Mais maman regarde ma tête ??? et elle lâche, elle pleure de nouveau. Et maintenant, et en plus, je pleure. C’est vrai que ça te change… Voilà, on me reconnaît plus ! Aller, arrête de faire l’idiote, descends - sa mère sent qu’elle a été un peu dure, tu es toute jolie, hein, alors là c’est pas comme tes frères avec l’adolescence on est d’accord, c’est bien toi qui les appelle les bouffis. Et elle pense c’est vrai que eux certains matins je ne les reconnais pas. 

Aller, tu vas dans la salle de bain, tu te passes de l’eau sur le visage. Arrête de pleurer, écoute moi : je vais mettre des petites cuillères au congélateur pour tes poches sous les yeux et dans 20 minutes tout le monde en voiture. Les garçons se brosseront les dents dans la cuisine. Tu mangeras des biscuits sur la route. Mets ton pull bleu, ton col roulé, ce sera très beau avec ton cou et tes cheveux carrés. 

Elle avait écouté la voix sans appel et sans animosité de sa mère, elle va suivre pas à pas. Sa mère sourit une dernière fois et disparaît dans le couloir.

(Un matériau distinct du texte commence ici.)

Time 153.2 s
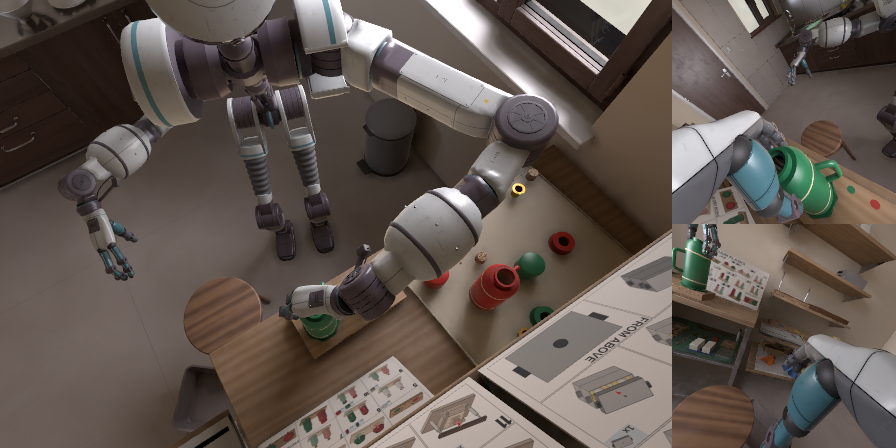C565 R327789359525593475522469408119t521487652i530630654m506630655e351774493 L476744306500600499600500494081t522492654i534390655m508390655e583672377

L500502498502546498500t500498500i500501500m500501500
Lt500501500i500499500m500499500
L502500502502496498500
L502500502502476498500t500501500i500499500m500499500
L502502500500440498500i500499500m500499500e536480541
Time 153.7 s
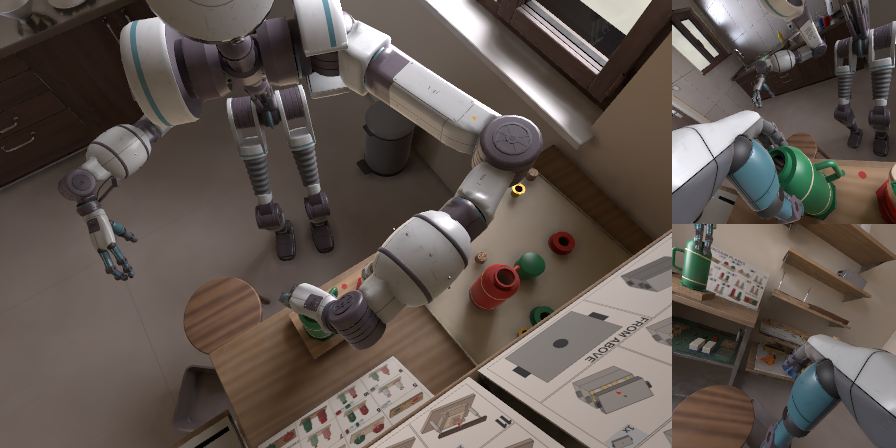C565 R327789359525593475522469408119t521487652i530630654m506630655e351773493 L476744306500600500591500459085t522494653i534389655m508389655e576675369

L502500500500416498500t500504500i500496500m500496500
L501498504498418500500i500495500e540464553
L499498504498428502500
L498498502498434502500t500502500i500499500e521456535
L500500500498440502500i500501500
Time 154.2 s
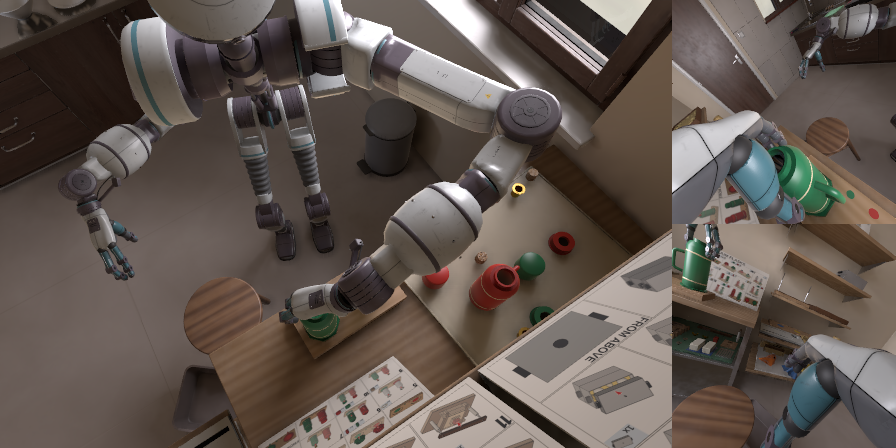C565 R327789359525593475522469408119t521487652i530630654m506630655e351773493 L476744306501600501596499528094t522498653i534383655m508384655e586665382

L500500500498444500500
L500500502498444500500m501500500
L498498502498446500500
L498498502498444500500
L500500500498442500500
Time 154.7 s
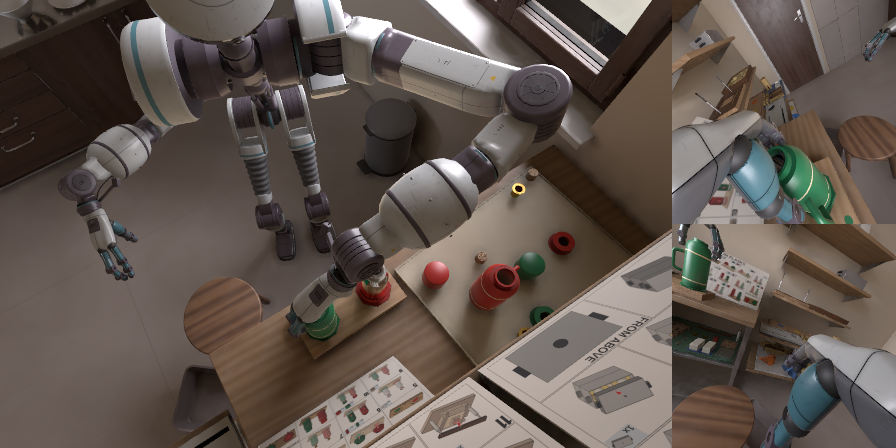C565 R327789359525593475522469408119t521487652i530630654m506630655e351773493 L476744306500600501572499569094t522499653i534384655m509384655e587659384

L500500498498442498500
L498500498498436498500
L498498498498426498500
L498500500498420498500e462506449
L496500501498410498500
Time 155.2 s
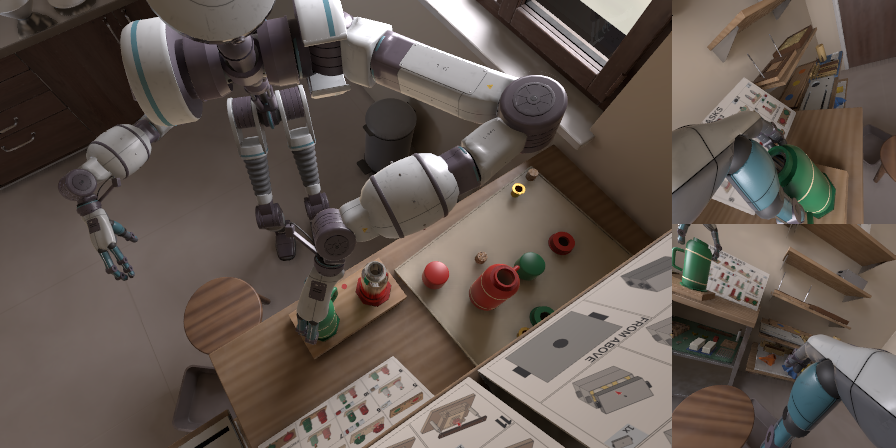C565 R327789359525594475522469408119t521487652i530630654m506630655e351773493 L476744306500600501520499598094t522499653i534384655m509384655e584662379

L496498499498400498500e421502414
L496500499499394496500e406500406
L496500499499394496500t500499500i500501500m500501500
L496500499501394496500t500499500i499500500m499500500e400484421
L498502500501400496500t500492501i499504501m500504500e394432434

Elle commence à descendre son échelle. Maman ?! Et le sourire revient. Maman, tu peux me dire la surprise s’te plait ? Bon. D'accord mais d’abord il te reste deux petites marches, une…elle saute à pieds joints. Sa mère se penche à son oreille et lui caresse les cheveux. Si tu veux après l’école je t’emmène au cinéma. Avec le déménagement, à la campagne, ça fait longtemps qu’elles n’ont pas fait ça. Elle est contente, elle commence à s’écarter - ah attends, en une seconde sa mère prend sa tête dans son avant bras, la cale contre son sein et lui glisse son auriculaire dans l’oreille. Le doigt tourne. Craspouille. C’est désagréable, elle s’hérisse, elle grimace, ses joues remontent devant ses yeux. Bouge pas, sa mère la tient serré au ventre. Elle a l’impression qu’on visse et qu’on va lui percer la paroie, que ça va faire pop en entrant dans sa tête. Bou-ge-pas. Voilà. Voilà, fini les oreilles douteuses mon lapin, tu es au collège et tu as les cheveux courts n’oublie pas. Sa mère voudrait aussi lui regarder les aisselles, la naissance des seins, regarder comme ça, pour voir, pour voir ce que son enfant devient, sa fille comme elle, qui ne veut plus qu’on assiste à son corps depuis déjà plusieurs rentrées. Discrètement, elle sent le ventre qu’elle a dans la main.